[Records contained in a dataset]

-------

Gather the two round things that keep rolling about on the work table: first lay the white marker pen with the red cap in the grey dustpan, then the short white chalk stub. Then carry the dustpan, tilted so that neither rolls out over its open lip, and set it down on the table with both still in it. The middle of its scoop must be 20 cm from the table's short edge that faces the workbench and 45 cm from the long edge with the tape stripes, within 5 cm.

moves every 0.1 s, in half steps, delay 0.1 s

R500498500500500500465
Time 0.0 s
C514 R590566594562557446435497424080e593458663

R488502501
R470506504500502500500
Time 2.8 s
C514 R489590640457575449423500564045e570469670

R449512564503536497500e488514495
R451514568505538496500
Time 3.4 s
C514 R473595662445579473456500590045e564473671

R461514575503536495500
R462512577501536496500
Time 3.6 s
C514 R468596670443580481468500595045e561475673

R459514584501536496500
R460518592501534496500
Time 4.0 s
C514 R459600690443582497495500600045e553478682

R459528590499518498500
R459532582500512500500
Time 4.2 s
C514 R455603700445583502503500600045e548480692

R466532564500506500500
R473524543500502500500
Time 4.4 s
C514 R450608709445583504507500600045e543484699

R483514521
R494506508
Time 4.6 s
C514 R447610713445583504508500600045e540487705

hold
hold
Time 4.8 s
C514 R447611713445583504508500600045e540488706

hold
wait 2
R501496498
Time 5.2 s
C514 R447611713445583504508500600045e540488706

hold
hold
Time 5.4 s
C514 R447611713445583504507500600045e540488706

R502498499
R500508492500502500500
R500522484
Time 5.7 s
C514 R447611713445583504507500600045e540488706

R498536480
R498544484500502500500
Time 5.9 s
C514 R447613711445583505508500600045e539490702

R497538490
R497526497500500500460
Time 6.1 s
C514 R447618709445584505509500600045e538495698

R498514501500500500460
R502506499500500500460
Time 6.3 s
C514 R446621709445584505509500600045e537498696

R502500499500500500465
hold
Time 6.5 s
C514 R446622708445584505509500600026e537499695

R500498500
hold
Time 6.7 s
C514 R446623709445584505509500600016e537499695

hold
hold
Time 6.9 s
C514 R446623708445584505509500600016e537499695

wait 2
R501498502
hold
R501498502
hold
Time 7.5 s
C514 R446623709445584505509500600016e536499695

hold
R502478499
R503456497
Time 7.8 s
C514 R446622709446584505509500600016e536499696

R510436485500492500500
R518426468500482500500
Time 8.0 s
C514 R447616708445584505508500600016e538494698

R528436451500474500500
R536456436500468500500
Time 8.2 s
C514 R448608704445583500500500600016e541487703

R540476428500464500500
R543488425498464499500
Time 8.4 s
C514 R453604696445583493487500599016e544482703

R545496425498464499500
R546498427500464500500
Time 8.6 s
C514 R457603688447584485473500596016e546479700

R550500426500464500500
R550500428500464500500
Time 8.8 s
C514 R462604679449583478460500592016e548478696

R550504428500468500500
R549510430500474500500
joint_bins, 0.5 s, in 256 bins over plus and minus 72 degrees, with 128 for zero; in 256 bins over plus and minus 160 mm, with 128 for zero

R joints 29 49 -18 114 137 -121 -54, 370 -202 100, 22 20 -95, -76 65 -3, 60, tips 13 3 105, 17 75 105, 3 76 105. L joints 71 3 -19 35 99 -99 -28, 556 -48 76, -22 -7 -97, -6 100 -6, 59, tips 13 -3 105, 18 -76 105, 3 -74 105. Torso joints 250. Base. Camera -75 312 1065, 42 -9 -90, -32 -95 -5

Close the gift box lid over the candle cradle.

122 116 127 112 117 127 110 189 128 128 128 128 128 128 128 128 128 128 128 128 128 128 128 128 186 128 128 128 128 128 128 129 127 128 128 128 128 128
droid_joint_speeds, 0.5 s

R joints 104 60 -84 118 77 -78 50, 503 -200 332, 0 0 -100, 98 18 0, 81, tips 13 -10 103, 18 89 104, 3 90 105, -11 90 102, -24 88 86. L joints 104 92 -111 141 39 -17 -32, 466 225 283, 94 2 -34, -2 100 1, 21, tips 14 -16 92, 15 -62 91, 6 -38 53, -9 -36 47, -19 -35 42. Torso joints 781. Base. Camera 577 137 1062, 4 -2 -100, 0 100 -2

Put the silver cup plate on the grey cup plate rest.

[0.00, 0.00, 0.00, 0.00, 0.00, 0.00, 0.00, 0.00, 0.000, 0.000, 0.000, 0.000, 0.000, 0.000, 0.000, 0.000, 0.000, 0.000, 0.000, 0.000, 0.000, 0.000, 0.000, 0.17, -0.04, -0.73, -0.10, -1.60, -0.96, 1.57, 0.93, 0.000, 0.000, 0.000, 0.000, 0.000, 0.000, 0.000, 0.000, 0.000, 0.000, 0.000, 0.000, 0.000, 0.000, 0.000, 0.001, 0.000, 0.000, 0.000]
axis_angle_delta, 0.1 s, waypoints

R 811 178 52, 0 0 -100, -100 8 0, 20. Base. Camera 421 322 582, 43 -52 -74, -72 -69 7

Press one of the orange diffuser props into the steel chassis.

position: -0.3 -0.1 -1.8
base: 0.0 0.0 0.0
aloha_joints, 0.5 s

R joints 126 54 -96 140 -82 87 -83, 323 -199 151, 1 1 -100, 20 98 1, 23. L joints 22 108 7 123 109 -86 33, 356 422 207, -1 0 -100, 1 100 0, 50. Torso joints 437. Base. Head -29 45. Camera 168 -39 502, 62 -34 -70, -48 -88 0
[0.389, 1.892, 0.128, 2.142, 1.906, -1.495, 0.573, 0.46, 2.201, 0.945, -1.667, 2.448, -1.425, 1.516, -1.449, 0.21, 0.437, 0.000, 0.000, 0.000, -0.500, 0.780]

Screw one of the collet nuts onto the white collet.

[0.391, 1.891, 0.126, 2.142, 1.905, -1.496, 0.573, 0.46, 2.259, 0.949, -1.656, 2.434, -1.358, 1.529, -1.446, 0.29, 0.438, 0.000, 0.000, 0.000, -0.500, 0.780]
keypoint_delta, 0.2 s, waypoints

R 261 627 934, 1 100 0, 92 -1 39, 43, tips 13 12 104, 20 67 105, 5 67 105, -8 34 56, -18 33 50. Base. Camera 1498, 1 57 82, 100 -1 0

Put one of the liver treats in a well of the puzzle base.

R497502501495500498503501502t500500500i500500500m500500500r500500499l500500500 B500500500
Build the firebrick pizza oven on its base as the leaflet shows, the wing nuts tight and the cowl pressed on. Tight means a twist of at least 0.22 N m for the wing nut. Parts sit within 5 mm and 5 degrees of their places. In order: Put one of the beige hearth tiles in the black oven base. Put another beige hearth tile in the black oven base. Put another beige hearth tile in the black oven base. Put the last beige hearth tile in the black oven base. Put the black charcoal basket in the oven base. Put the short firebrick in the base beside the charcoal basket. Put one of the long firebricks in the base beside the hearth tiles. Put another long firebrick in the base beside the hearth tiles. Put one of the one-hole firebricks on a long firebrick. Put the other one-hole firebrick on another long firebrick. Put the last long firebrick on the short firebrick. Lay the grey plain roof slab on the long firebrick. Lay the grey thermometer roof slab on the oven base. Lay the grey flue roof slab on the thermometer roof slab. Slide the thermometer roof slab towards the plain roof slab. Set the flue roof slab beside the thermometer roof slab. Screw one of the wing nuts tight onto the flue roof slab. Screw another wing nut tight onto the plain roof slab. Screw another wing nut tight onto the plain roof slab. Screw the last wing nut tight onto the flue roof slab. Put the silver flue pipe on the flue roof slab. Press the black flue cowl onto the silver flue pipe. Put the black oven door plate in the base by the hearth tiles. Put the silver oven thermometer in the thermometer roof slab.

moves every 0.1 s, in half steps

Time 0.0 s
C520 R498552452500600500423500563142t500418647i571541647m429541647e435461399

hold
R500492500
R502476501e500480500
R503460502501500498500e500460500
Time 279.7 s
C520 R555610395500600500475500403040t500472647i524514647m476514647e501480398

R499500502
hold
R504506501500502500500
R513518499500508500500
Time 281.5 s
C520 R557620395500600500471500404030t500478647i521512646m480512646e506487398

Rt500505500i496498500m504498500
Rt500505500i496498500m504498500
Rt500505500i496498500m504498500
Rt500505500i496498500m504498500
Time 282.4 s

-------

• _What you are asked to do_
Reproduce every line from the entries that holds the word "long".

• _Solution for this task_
Gather the two round things that keep rolling about on the work table: first lay the white marker pen with the red cap in the grey dustpan, then the short white chalk stub. Then carry the dustpan, tilted so that neither rolls out over its open lip, and set it down on the table with both still in it. The middle of its scoop must be 20 cm from the table's short edge that faces the workbench and 45 cm from the long edge with the tape stripes, within 5 cm.
Build the firebrick pizza oven on its base as the leaflet shows, the wing nuts tight and the cowl pressed on. Tight means a twist of at least 0.22 N m for the wing nut. Parts sit within 5 mm and 5 degrees of their places. In order: Put one of the beige hearth tiles in the black oven base. Put another beige hearth tile in the black oven base. Put another beige hearth tile in the black oven base. Put the last beige hearth tile in the black oven base. Put the black charcoal basket in the oven base. Put the short firebrick in the base beside the charcoal basket. Put one of the long firebricks in the base beside the hearth tiles. Put another long firebrick in the base beside the hearth tiles. Put one of the one-hole firebricks on a long firebrick. Put the other one-hole firebrick on another long firebrick. Put the last long firebrick on the short firebrick. Lay the grey plain roof slab on the long firebrick. Lay the grey thermometer roof slab on the oven base. Lay the grey flue roof slab on the thermometer roof slab. Slide the thermometer roof slab towards the plain roof slab. Set the flue roof slab beside the thermometer roof slab. Screw one of the wing nuts tight onto the flue roof slab. Screw another wing nut tight onto the plain roof slab. Screw another wing nut tight onto the plain roof slab. Screw the last wing nut tight onto the flue roof slab. Put the silver flue pipe on the flue roof slab. Press the black flue cowl onto the silver flue pipe. Put the black oven door plate in the base by the hearth tiles. Put the silver oven thermometer in the thermometer roof slab.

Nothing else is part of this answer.